“For a long time, I was weak enough to allow my tranquillity to be disturbed by such idle rumours. I tasked myself to demonstrate their absurdity. I called attention to the fact, that, from the age of fourteen, I had been constantly under the public eye, and giving concerts; that I had been employed, for sixteen years, as chief of the orchestra and director of the music, to the Court; and that, if it were true that I had been eight years in prison for killing my mistress or my rival, it must have been before my first appearance in public; so that I must have had a mistress, and a rival, before I was seven years of age. I invoked even the testimony of my country’s ambassador at Vienna, who declared that he had known me, for nearly twenty years, in the situation which became an honest man; and I thus succeeded, for the moment, in silencing the calumny; but calumny is never totally extinguished, and it does not surprise me to find it revive in this city.

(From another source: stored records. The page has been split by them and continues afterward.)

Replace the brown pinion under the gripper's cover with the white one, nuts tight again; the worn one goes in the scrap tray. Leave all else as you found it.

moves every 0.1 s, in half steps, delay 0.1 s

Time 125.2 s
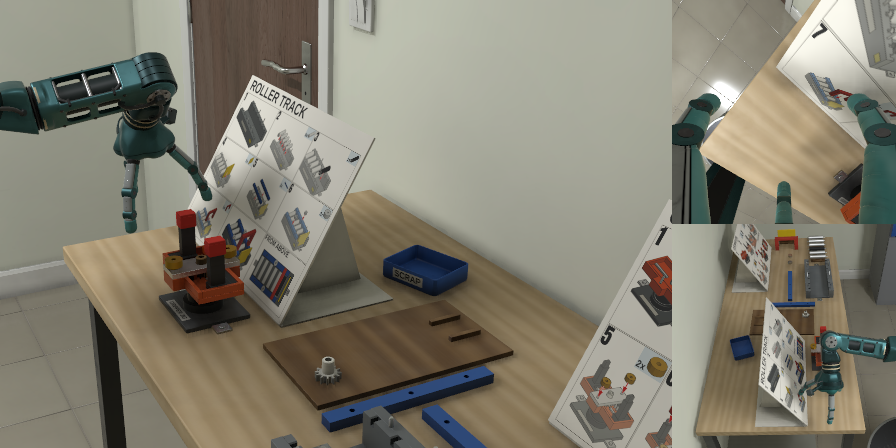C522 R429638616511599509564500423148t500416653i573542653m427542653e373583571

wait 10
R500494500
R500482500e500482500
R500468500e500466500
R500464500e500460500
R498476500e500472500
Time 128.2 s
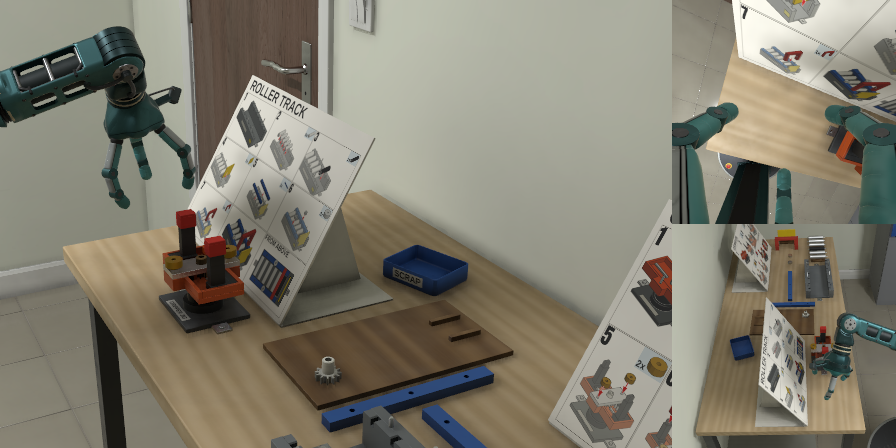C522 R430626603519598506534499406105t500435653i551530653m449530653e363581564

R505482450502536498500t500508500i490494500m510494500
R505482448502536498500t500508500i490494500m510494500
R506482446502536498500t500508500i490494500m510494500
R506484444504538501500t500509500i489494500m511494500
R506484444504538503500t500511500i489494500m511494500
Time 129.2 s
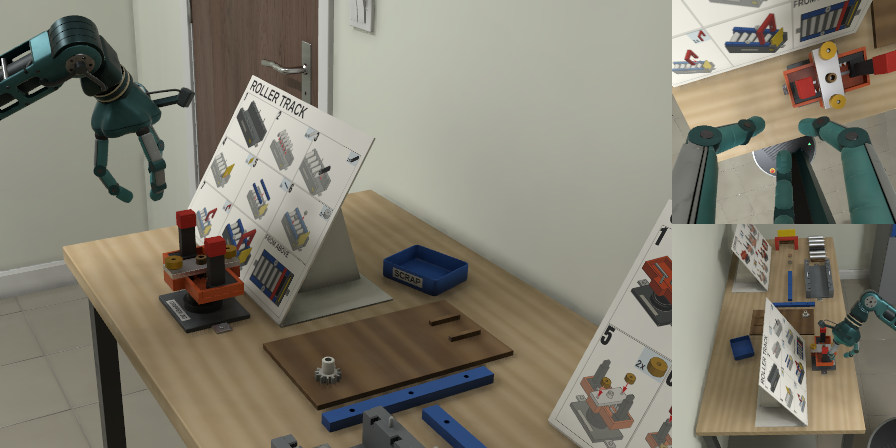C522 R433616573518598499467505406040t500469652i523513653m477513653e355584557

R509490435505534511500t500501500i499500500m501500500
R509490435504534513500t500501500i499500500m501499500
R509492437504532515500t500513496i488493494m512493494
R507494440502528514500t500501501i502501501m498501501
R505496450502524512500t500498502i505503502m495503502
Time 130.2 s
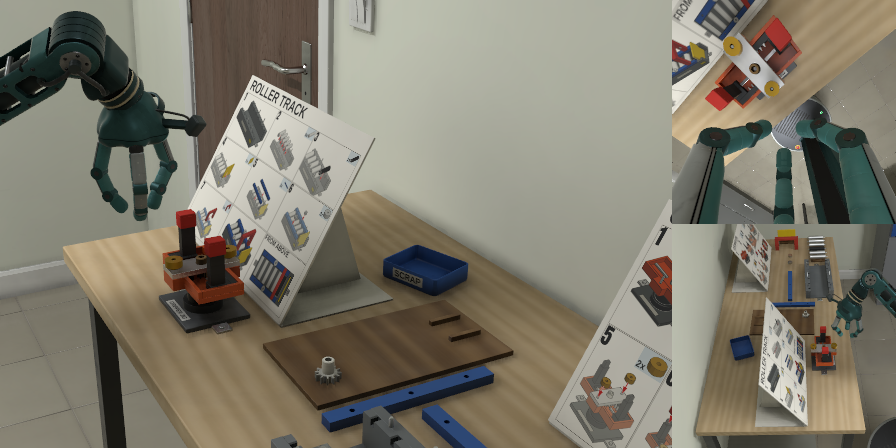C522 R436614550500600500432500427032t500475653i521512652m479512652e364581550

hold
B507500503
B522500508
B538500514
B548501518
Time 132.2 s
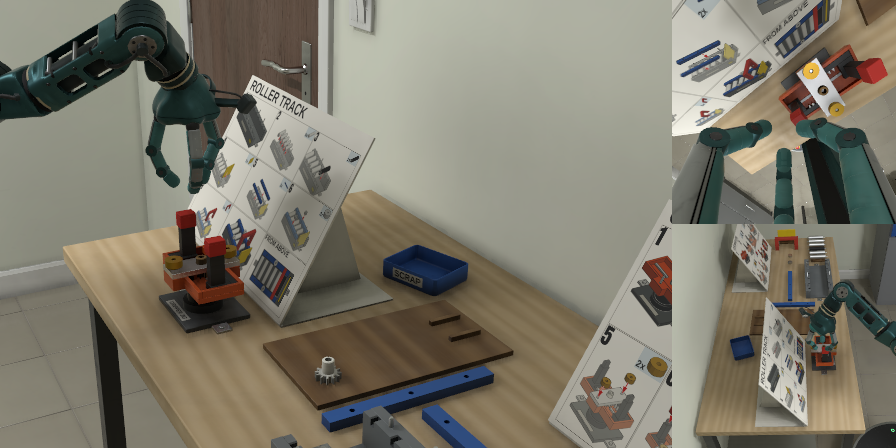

“Under such circumstances, Sir, what ought I to do? I see nothing for it but to submit with resignation, and give free scope to the exercise of an ingenious malignity. Before concluding, however, I may as well communicate an anecdote, which has probably given rise to some of these injurious rumours about me. It is as follows:
“A performer on the violin, named D . . . ,[40] who was at Milan in 1798, had connected himself with two men of bad character, who persuaded him to go with them during the night to a neighbouring village, to assassinate the clergyman, who was reported to have been possessed of great wealth. Happily, the heart of one of the associates failed him at the decisive moment, and he resolved to denounce his confederates. The gendarmerie went to the spot, and arrested D...i, and his friend, at the moment of their arrival at the house of the curé. They were condemned to twenty years’ confinement, and thrown into prison; but General Menou, then Governor of Milan, at the end of the second year, set the artist at liberty.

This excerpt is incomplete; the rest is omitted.